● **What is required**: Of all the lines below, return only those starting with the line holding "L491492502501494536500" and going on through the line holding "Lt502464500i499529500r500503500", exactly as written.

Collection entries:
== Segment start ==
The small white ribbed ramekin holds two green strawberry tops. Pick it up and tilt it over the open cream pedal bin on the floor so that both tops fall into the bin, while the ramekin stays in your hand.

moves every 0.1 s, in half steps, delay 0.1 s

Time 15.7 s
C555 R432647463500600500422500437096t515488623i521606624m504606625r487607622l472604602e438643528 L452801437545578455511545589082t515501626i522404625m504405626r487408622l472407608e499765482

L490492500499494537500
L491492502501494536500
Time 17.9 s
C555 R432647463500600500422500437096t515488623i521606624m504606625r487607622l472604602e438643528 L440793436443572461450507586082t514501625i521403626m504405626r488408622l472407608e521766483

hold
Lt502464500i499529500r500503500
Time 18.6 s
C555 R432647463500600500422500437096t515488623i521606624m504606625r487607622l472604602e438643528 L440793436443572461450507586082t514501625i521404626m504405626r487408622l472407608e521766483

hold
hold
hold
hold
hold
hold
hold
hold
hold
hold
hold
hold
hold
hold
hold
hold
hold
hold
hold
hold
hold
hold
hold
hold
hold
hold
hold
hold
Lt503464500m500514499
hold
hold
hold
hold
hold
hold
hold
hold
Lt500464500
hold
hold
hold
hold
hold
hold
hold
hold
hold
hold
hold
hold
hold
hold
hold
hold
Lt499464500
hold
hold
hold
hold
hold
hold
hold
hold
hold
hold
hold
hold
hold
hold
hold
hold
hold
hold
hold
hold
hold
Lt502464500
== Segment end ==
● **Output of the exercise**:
L491492502501494536500
Time 17.9 s
C555 R432647463500600500422500437096t515488623i521606624m504606625r487607622l472604602e438643528 L440793436443572461450507586082t514501625i521403626m504405626r488408622l472407608e521766483

hold
Lt502464500i499529500r500503500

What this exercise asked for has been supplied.